One thing worth taking into account is that the Diplomat will be a much heavier pen than the Sailor. Whether that's a good or a bad thing will come down to your preferences, but searching around reveals the body of the Diplomat weighs 21g alone, versus 10g for the Sailor.
Part of this seems like it's attributable to changes in lifestyle and material conditions of younger people, relative to their parents. Different aesthetics might mean their parents' stuff looks incredibly gaudy to them, and doesn't go with anything else in their apartment. My parents' home is larger than any place I can reasonably expect to be able to afford, so I also don't want their big dining room table that I'd have to pay for storage on for years before I can afford a space that it will immediately fill all of. Even if it's a nice piece of furniture, that's just a pain in the neck to go through, all for something I might never get to use.
On the topic of collections, boomers just fundamentally ignore key parts of collectibility. First, old collectables only became so valuable precisely because people weren't obsessively hording and caring for everything with the intent of selling it down the line. Old Superman comics are rare and valuable due to people who bought them at the time they first came out largely treating them as disposable. They didn't assume they were anything special that merited being held on to and cared for, so they didn't. When everyone and their dog buys up commemorative plate sets, or Beanie Babies, or whatever other collectable grift boomers fell for, and they take great care of them, they don't generally see their value do anything but decrease. The supply doesn't get significantly reduced, and everyone else can see that they didn't pan out as the collectable investments they were billed as, so who would want them?
That said, even for collections of items of genuine worth, you mostly need to hope that whoever you're looking to give it to is as into whatever hobby as you are. If I were planning on having kids, I think it would be pretty unreasonable to expect them to know what to do with my fountain pen collection, unless they were into them as well. Otherwise, it's just a ton of fussy pens that seem to have a fair number of duplicates that are really only distinguished by knowledge I couldn't expect them to take the time to go gathering. Then, it's still a big pain to actually identify things, make sales listings and sell them off. Hell, I have the knowledge, and even I find it annoying to do so.

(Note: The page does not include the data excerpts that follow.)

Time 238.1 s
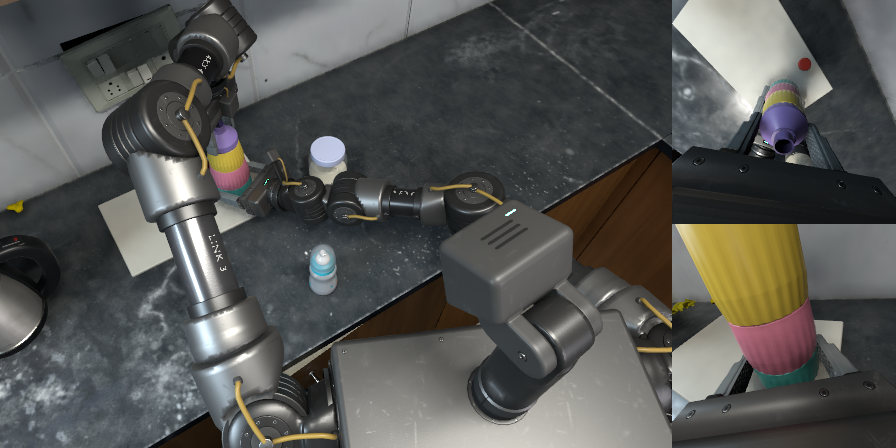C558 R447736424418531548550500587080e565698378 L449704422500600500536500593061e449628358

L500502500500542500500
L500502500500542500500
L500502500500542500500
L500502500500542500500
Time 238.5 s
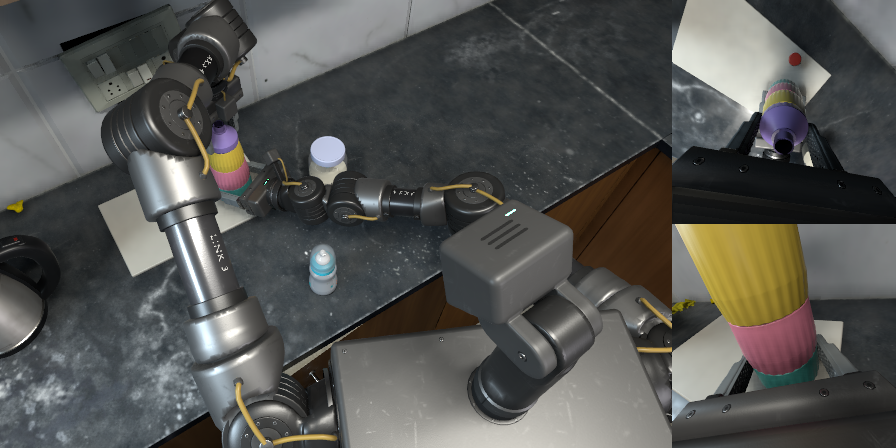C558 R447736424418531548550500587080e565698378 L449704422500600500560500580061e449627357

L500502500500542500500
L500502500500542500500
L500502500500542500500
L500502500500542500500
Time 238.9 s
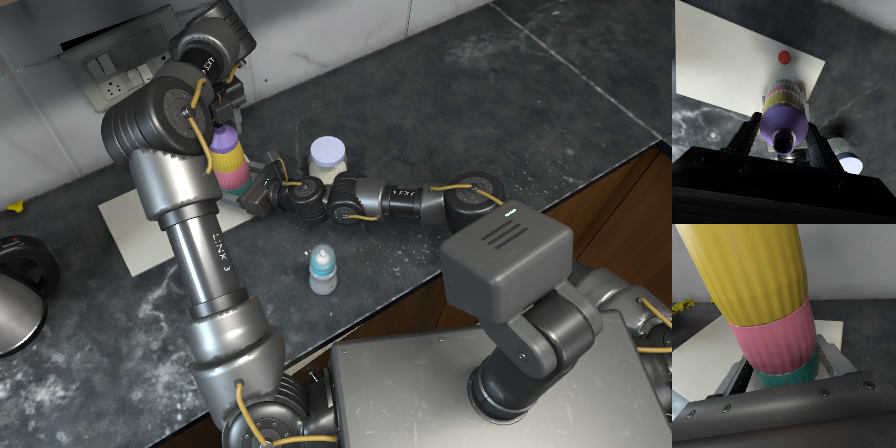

Maybe we could address this, in part, by normalizing expanding options a bit for inheritance. If my hypothetical kids aren't going to know how to make heads or tails of my pen collection, but I've got a younger friend who is just as into the hobby as I am, it would be nice if I could just leave them that specific collection, without having to worry it'll kick off some acrimonious squabbling. Failing that, have parents indicate who they trust to sell an item for a fair price if nobody wants it. You can take it and think about it, but if it's just not for you, you've got a trusted source to sell it off for you, so you (hopefully) don't have to go through an ordeal trying to find someone to sell it for you that will give you a fair shake.